Read Escape: Omega Book 1 (Omega: Earth's Hero) Online
Authors: Keith Latch
Omega moved to a wall and slipped down it, keeping his eye on his target: a small wooden door that led, he believed, to the outside world. There were other ways in and out, no doubt. The equipment and supplies couldn’t be transported through a lone elevator car, so perhaps the troops were even now scattering to cover all points.
Again, he gave thanks the alarm had not sounded.
The doorknob turned easily in his hand and he only pushed the heavy steel door ajar so that he could peer what lay beyond.

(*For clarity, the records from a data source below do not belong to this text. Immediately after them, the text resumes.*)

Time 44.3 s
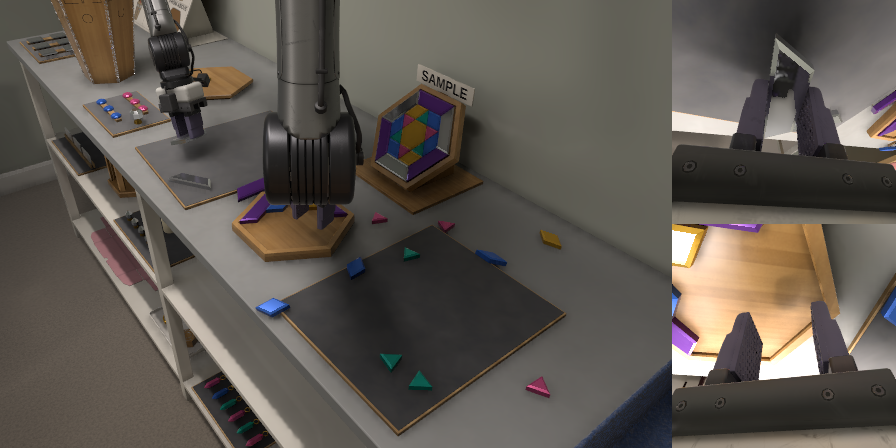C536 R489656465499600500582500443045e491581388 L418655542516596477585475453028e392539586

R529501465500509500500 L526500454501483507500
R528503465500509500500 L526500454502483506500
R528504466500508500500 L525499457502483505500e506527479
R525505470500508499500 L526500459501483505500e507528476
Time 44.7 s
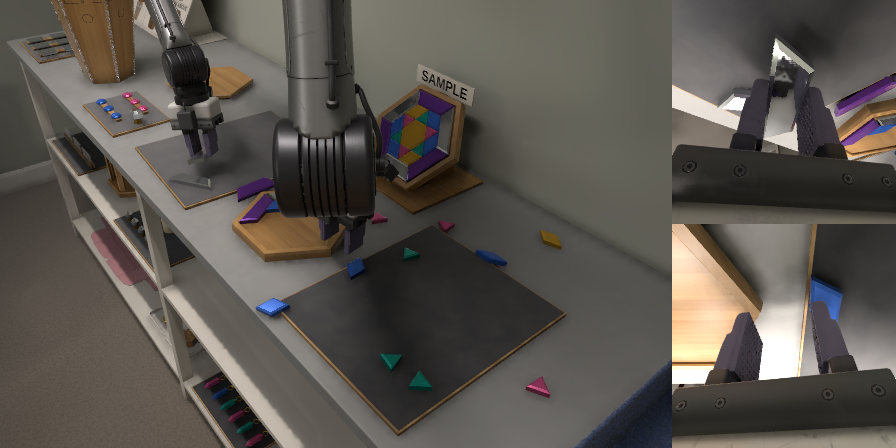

It was the small, utilitarian kitchen of a café. Through the shelving and appliances, Omega could see daylight. Early morning, coppery sunlight. Beautiful and pristine. Slithering through the door, he crouched through the kitchen, but stopped short when he saw soldiers seated along a lunch counter. They had no food in front of them, just steaming cups. Only three, as best as he could tell. Three was enough. He started to turn around to search the kitchen for a back door. Just as he did so, the first, explosive blare of the alarm klaxon sounded.
The sound stabbed his ears and caused his breath to catch.
He knew it couldn’t last forever, but a few more minutes would have been ideal.
The klaxon wasn’t the worst of it. When he turned, he found himself looking at kneecaps covered in desert camo. Omega looked up.
The barrel of an M4 stared right back at him. Beyond, that, the face of a young man, looking as fearful as Omega felt.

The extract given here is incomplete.